When VH1’s Celebrity Fit Club first aired a few years ago, I hated everything about it. Using only the number on the scale to determine a winner or loser, the berating that the participants got, how crummy they felt about themselves and how much that was reinforced by everything about the show…

hated it.

But I have to say, during my late-afternoon break, I’ve been tuning in, and liking what I’ve seen. I think they’re actually reruns - the sessions with Carney Wilson (whom I love), and the guy from the love boat. And while they still focus on the number on the scales, the show is much better at putting it all in context (that the pounds are a result of lifestyle changes, and that even if someone misses a ‘goal’, they get much more positive reinforcement). It’s not about berating, it’s much more real.

It may be the celebrities they happened to have - they had a really positive, motivated group. But too, the judges were a great combination, and I thougth they were great.

Not too crazy about their website, but there is a BMI calculator on it, as well as diet and fitness inforomation from the MD on the show. You can check it out at www.vh1.com.

Eating Spinach

What a sad state that organic spinach was the source of the latest break of e-coli. While we may never know the root cause of the outbreak, the government got decent grades for their quick response.

The USDA and the Center for Science in the Public Interest (CSPI) both suggest that we refrain from eating fresh packaged spinach until the investigation has been completed. In the meantime, it’s a great time to remember again to buy local, throughouly wash all produce, and peel it when you can, cook it when you can. Would these steps have prevented the outbreak? Cooking would have, but the others, its still hard to say.

To hear more about what CSPI has to say about the outbreak, check www.cspinet.org

How thin are the banned models?

The big story out of fashion week in Milan was the banning of models with BMI of less than 18. A BMI of 18.5 is considered underweight. So just how thin are the too-thin models? For a 5′8″ woman, a BMI of 18 would put you at 120#. If you are 5′4″, weight 105# to make an 18, and if you are 5″2″, you’ll need to be 99# to have a BMI of 18.

Overall, I think this is great news for women everywhere. Other cities are considering following suit. Unhealthy just insn’t beautiful. I hope this incident sparks a trend.

You can follow the headlines on this at:

http://go.reuters.com/newsArticle.jhtml?type=oddlyEnoughNews&storyID=13488541&src=rss/oddlyEnoughNews

Here comes Every Bite Is Divine

For those of you who’ve known for years (and years and years) that I’ve been working on a book combining yoga and nutrition for weight management, hang tight because it’s very very close to being available.

At this point, books will be available to ship in early November. The book cover is beautiful to look at (thanks for designer Peri Poloni-Gabriel of Knockout Books, www.knockoutbooks.com), and the whole package came together with the help of many many people, but Ellen Reid, (www.bookshep.com) really helped launch the project into the world. I’m eternally grateful to these women, and to many more folks whom helped me along the long road to beautiful-book-in-hand.
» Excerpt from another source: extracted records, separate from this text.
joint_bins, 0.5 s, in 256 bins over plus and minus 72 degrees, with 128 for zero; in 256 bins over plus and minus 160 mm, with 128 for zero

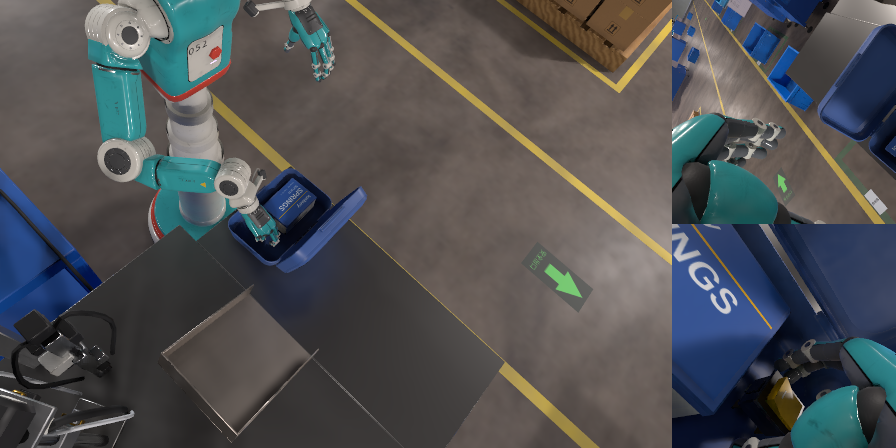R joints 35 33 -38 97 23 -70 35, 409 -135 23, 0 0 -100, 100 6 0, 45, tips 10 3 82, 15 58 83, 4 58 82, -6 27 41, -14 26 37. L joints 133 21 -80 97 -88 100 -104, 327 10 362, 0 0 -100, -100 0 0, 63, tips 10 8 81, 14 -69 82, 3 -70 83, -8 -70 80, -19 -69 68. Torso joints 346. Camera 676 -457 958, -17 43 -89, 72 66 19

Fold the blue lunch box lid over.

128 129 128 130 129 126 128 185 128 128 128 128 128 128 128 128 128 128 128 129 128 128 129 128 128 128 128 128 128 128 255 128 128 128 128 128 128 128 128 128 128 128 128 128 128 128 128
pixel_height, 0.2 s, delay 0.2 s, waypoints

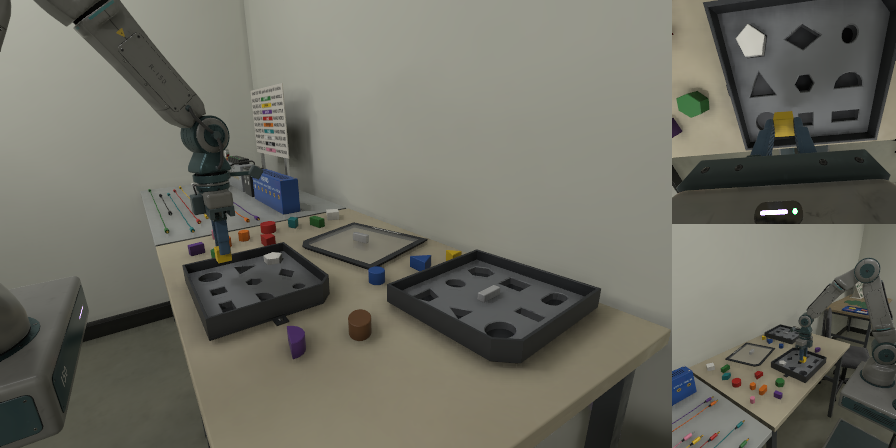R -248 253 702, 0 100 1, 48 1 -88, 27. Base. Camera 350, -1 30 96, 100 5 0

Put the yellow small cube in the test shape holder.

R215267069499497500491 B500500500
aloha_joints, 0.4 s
You can see some of the artwork and read the introduction on my website, www.anniekbay.com. And you can pre-order the book - we’ll pick up the shipping and handling of books you order now, and you won’t be charged until they actually ship. Please note that our site is soon to be up and running…as of this writing, it’s not quite up…

Much more to come…

Annie

First Entry

Hello all. The day before the 4th, here on Nantucket. July is a real glory month on the island - the water’s warm, people are happy, lots of fresh produce…

Here are my wishes for this blog.

I wish this blog could be a coming-together place for women and men concerned about their weight where bloggers leave with a little more appreciative attitude toward themselves and their bodies.

I wish this blog would teach me what the heck a blog is.

I wish this blog could be a real coversation between real people.

Happy holiday, everyone. May you be free.